Postal Service officials were in a predicament because they needed to downsize and wanted to offer employees an incentive to leave, but didn’t have the budget to offer the full $25,000. I am not aware of the grievance or the status of it. You are correct about making sure you have enough cash on hand to carry you through the transition from employee to annuitant, which is still taking an average of five to eight months, even though the Office of Personnel Management has picked up the pace on retirement processing recently.
On choosing the best date to retire:
I’ve pretty much had it, and I’m retiring next year. I’m not aiming for the “best dates,” but still wondering if I will be better off leaving on July 31, 2013, or Aug. 31? My guess is July 31 would be better as I would get three days of pay and not feel like I’m losing as much leave.
Huh?

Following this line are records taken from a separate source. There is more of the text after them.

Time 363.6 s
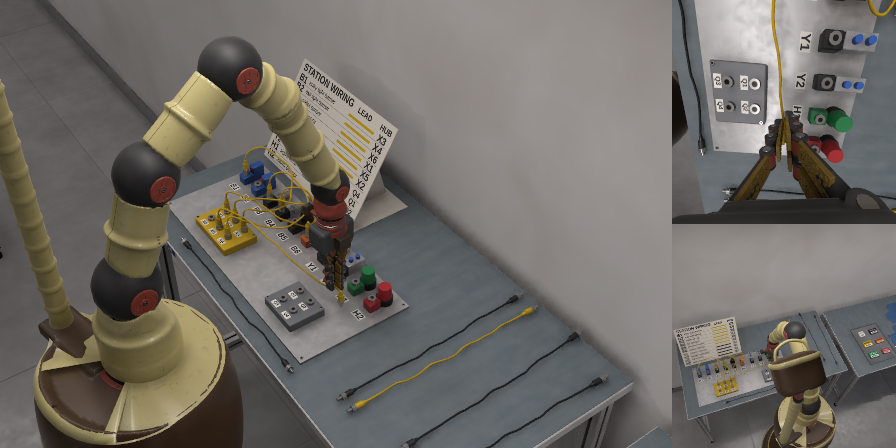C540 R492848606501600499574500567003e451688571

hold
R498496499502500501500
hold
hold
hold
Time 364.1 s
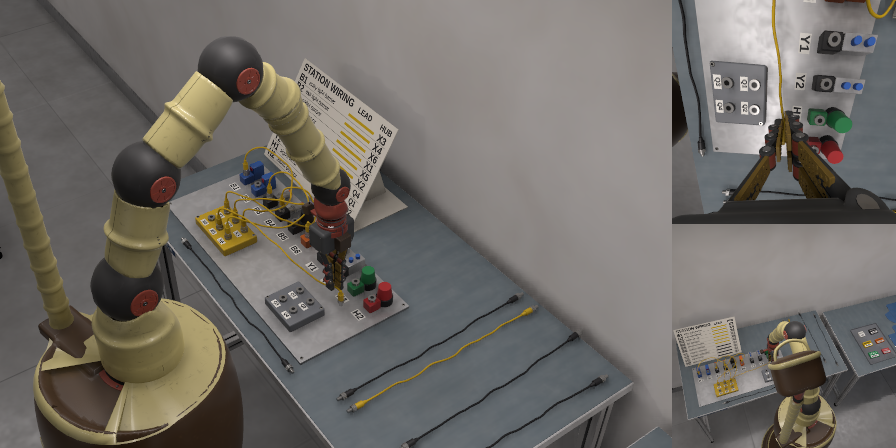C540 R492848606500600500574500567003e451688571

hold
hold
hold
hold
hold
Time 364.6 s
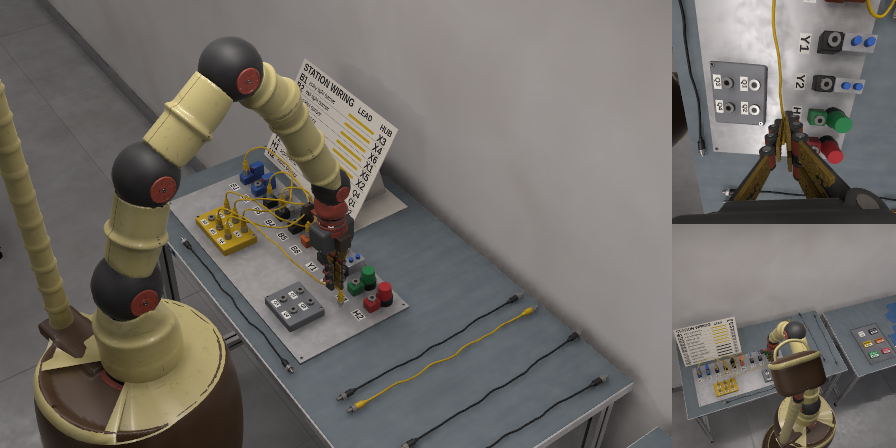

By working until Aug. 31, you would have 22 more days of salary than if you retired on July 31 and you would have two additional leave accruals for the month of August. Either way, the end of the month is good since you would be paid your salary through your retirement date and you would be entitled to a full month of retirement for the following month. Every month that you add to your length of service will add to your retirement benefit value. Of course, someone who followed that advice consistently would never retire.
I suggest you request a retirement estimate for July 31, 2013, and make sure you’re financially ready for retirement and mentally prepared to make this transition. If all systems are go, then the planning can begin.
On long-term care and thinking about the future:
So what can I really expect when I retire after the baby boom has busted the system and there is no Medicaid or Medicare even close to what my parents got? Long-term care is a Band-Aid that I don’t see helping me. And with interest rates and ROI for investments hovering near zero, I’m not even sure my retirement savings will come close to allowing me to survive, much less live the kind of full life for 18-plus years my parents have experienced after retiring. I’ve been saving at the max for retirement, and have experienced a 25 percent to 30 percent reduction in the total value of my portfolio over the last few years. I make a decent salary, live in a modest home that is paid for and drive economy cars. I still have two children to put through college. Who and what is going to be there for me?
There’s no question we’re living in hard times economically. There is a lot of uncertainty and major challenges to consider as a huge population of baby boomers (myself included) enters old age. But I’m still optimistic. To prepare for our future, we have to continue to invest for our retirement as best as we are able to and provide insurance to protect against life’s unforeseen catastrophic events. That means having faith in our investments and understanding the ups and downs of the markets. Then we must evaluate our insurance to cover those expenses that we cannot realistically expect to save for, such as long-term care, health expenses and untimely death.